Herr Präsident! Meine Damen und Herren! Sehr geehrte Frau Dr. Enkelmann, wir haben diese beiden Problemstellungen bereits im vergangenen Jahr in die Monitoringgruppe eingebracht; sie sind dort also bekannt. Die Befassung ist zurückgestellt worden, weil die Sicherstellung der Auszahlung der Leistungen am Beginn dieses Jahres in den Vordergrund gerückt war. Wir werden die Problemstellungen nunmehr in die Beratungen der Monitoringgruppe Anfang Februar noch einmal mit Nachdruck einbringen. Möglicherweise werden wir sogar eine Bundesratsinitiative ergreifen, damit die Ungereimtheiten und die Ungleichbehandlungen zügig beseitigt werden.

Es gibt noch Informationsbedarf.

Frau Ministerin, ich habe drei Nachfragen.

Erstens: Sowohl eine Studie des Wissenschaftlichen Dienstes des Bundestages als auch eine erst seit kurzem vorliegende Studie des Paritätischen Wohlfahrtsverbandes bestätigen die Auffassung der PDS, wonach es erhebliche verfassungsrechtliche Bedenken gegen Hartz IV gibt. Wie bewertet die Landesregierung die Ergebnisse dieser Studien?

Zweitens: Inwieweit hat die Landesregierung vor ihrer Zustimmung zu Hartz IV die Verfassungsmäßigkeit des Gesetzes geprüft?

Drittens: Teilt die Landesregierung die Auffassung eines brandenburgischen SPD-Bundestagsabgeordneten, man könne im Osten mit 331 Euro sehr gut leben?

Zunächst zu Ihrer dritten Frage: Die Menschen haben sehr unterschiedliche Einschätzungen, wenn es um die Frage geht, mit wie viel Geld man auskommen kann. Auch die Bedürfnisse sind sehr unterschiedlich. Wir wissen, dass 331 Euro sehr wenig Geld ist. Allerdings steht den Leistungsbeziehern nicht nur dieser Betrag zur Verfügung. Hinzu kommen Wohngeld sowie eine Beteiligung an den Heiz- bzw. Betriebskosten. Ferner können besondere Aufwendungen geltend gemacht werden. Kein Mensch muss ausschließlich von 331 Euro seinen Lebensunterhalt bestreiten.

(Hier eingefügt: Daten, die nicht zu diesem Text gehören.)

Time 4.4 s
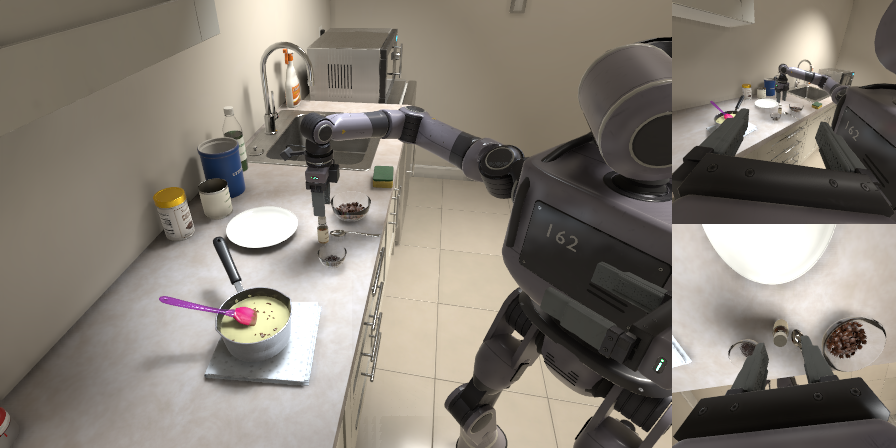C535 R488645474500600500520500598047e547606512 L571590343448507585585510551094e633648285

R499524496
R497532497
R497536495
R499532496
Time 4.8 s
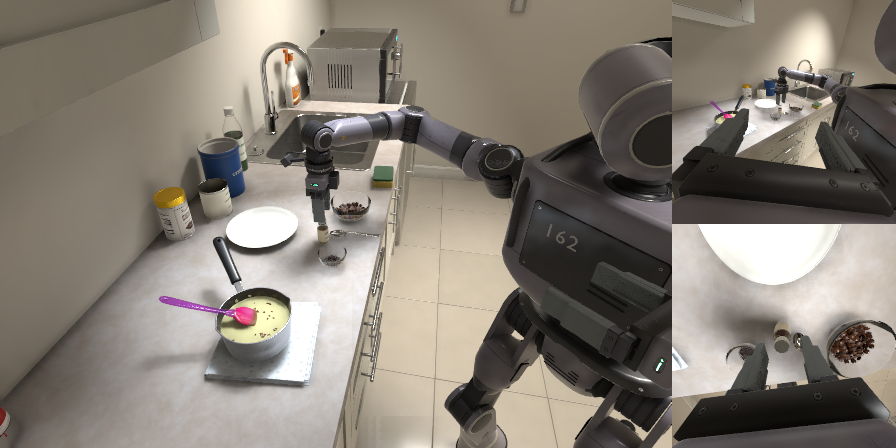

Zu Ihrer ersten und zweiten Frage: Die Landesregierung bewertet die Verfassungsmäßigkeit nicht. Zu dieser Frage gibt es sehr unterschiedliche Auffassungen. Auch die vom Bundestag in Auftrag gegebenen Studien sind noch nicht ausgewertet. Letztlich muss ein Gericht über die Verfassungsmäßigkeit entscheiden. Die Bundesregierung und der Bundestag sind zu der Auffassung gelangt, dass das Gesetz verfassungsgemäß ist.

(Frau Dr. Enkelmann [PDS]: Darauf verlassen Sie sich?)

Solange das Gegenteil nicht bewiesen ist, gilt das Gesetz. Wir müssen uns darauf verlassen. Jeder ist für das verantwortlich, was er verabschiedet.

(Frau Dr. Enkelmann [PDS]: Sie haben zugestimmt! In- sofern tragen auch Sie Verantwortung!)